News / 27 September 2021

iRODS Development Update: September 2021


Hello all! We've reached the end of another month and with that comes exciting iRODS news.

We're excited to report that the C++ REST API and Zone Management Tool (ZMT) are approaching their first official release! We have a few more issues to take care of before release, so look for those within a few days/weeks.

The indexing plugin is almost ready to be released. Support for the NIEHS schema has been implemented and tested. It is now in the final stages of polish.

Metalnx has received quite a number of changes in the past month. Search has been reimplemented to use GenQuery. This change allows Metalnx to honor permissions and present only the logical space. The AVU search and Property search have been combined to provide an interface closer to that of iquest. We hope the community finds these changes helpful moving forward.

Jargon is getting support for Replica Access Tokens which enable parallel transfer over multiple streams. Development is going well and we hope to see a release soon.

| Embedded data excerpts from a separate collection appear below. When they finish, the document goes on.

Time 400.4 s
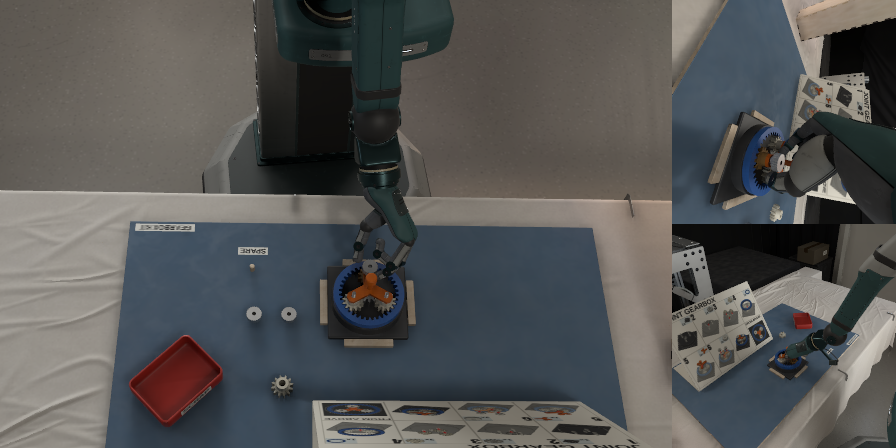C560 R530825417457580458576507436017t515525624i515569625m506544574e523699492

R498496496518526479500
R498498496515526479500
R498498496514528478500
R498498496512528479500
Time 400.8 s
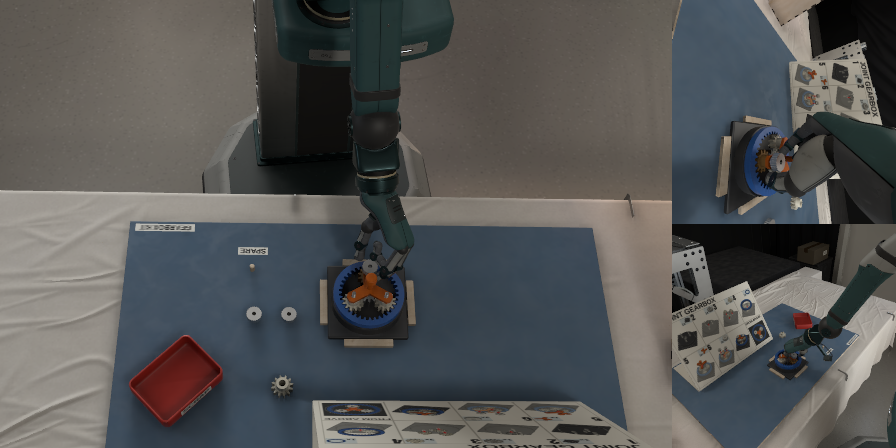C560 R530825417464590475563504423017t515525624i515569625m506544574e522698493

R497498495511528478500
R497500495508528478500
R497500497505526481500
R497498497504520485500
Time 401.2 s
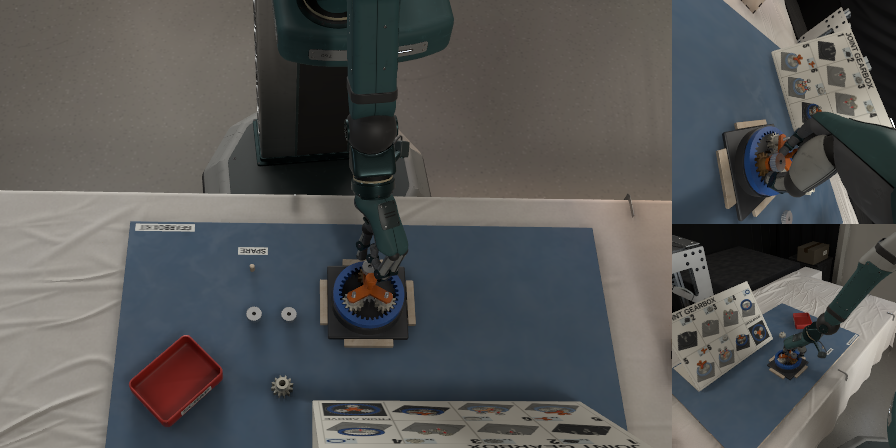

Big thanks to Mike Conway for his work.

Like Jargon, we're working to add support for Replica Access Tokens to the Globus Connector.

We've also been developing a new docker-based test environment for iRODS. This new system is a companion to the iRODS development environment and is being developed with the community in mind. It will allow anyone to run the test suite, add support for new operating systems, iRODS clients, etc. It has already helped us identify bugs that weren't exposed through previous testing systems.

We look forward to seeing what the community thinks of the new tools.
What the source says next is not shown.